Wyeth Pharmaceuticals, a division of Wyeth, announced that it has assumed all marketing and distribution rights to BeneFIX Coagulation Factor IX (Recombinant) in Europe.
This transfer of responsibility follows the planned June 30, 2007 conclusion of a 10-year distribution rights agreement between Baxter Healthcare Corporation and Genetics Institute. Genetics Institute was acquired by Wyeth in 1996. Representatives of Wyeth and Baxter have worked closely together to ensure a structured transition between companies and an uninterrupted supply of BeneFIX to people with haemophilia B.
"We are pleased to broaden Wyeth's range of therapeutic offerings for the haemophilia community in Europe. We also have plans-pending European regulatory approval-to introduce new convenience enhancements to BeneFIX later this year," says Cavan Redmond, executive vice president & general manager, BioPharma Business Unit at Wyeth Pharmaceuticals.
Wyeth now manufactures and markets recombinant products for both haemophilia A and B in Europe, which are rare bleeding disorders.
In May 2007, Wyeth Pharmaceuticals received a positive opinion from the Committee for Medicinal Products for Human Use, the scientific committee of the European Medicines Agency, on new convenience enhancements to BeneFIX. The product enhancements are: a 2000 IU dosage strength vial, a needleless reconstitution device, a prefilled diluent syringe and a low 5 mL diluent volume for all dosage strengths.

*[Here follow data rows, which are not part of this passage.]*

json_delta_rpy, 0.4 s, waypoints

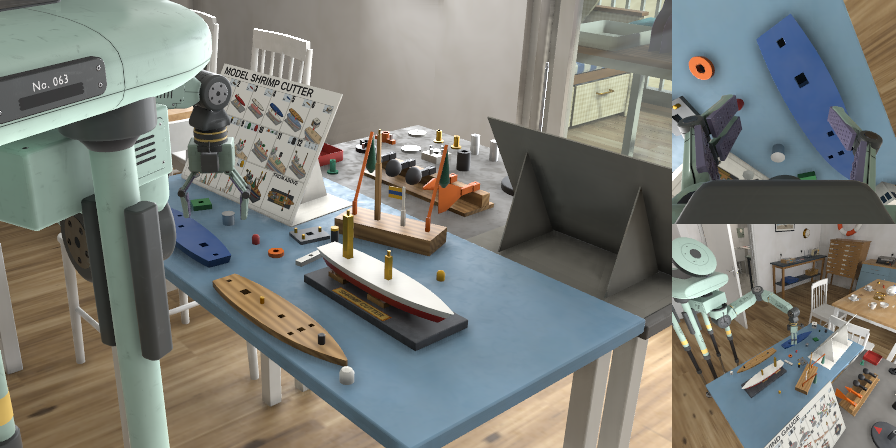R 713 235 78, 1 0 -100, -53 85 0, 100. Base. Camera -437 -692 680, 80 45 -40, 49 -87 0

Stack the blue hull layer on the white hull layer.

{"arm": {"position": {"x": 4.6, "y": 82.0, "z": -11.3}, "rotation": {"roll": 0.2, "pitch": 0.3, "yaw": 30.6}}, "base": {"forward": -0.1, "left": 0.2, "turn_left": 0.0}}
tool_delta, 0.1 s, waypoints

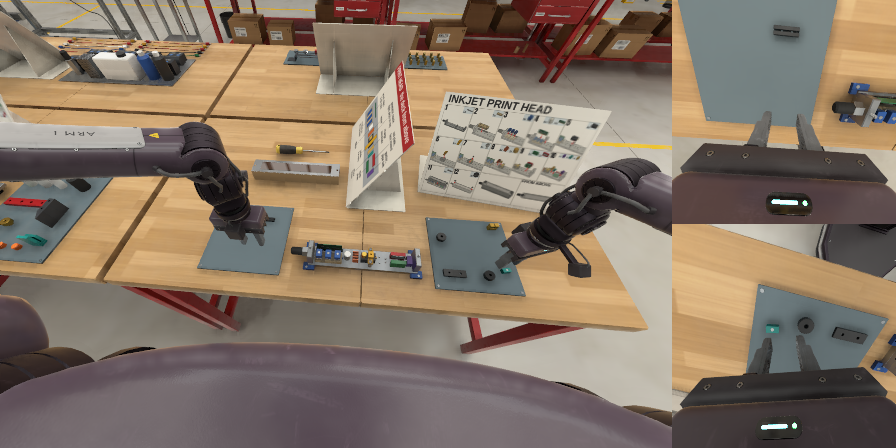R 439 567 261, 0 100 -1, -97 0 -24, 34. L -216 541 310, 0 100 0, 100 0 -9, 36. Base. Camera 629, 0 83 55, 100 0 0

Haemophilia B is a rare, inherited blood clotting disorder. People with haemophilia B are deficient in a key protein- factor IX- which is vital in the clotting mechanism to prevent bleeding. Haemophilia B is characterized by spontaneous haemorrhages or prolonged bleeding, typically into joints and soft tissue. Patients with haemophilia B are dependent on protein replacement therapy with factor IX.
BeneFIX is indicated for the control and prevention of hemorrhagic episodes in patients with haemophilia B (congenital factor IX deficiency or Christmas disease), including control and prevention of bleeding in surgical settings.
BeneFIX is not indicated for the treatment of other factor deficiencies (e.g., factors II, VII, VIII and X) nor the treatment of haemophilia A patients with inhibitors to factor VIII, nor the reversal of coumarin-induced anticoagulation, nor the treatment of bleeding due to low levels of liver-dependent coagulation factors.
ReFacto Antihemophilic Factor (Recombinant) is indicated for the control and prevention of haemorrhagic episodes and for surgical prophylaxis and for short-term routine prophylaxis to reduce the frequency of spontaneous bleeding episodes in patients with haemophilia A. The effect of regular routine prophylaxis on long-term morbidity and mortality is unknown.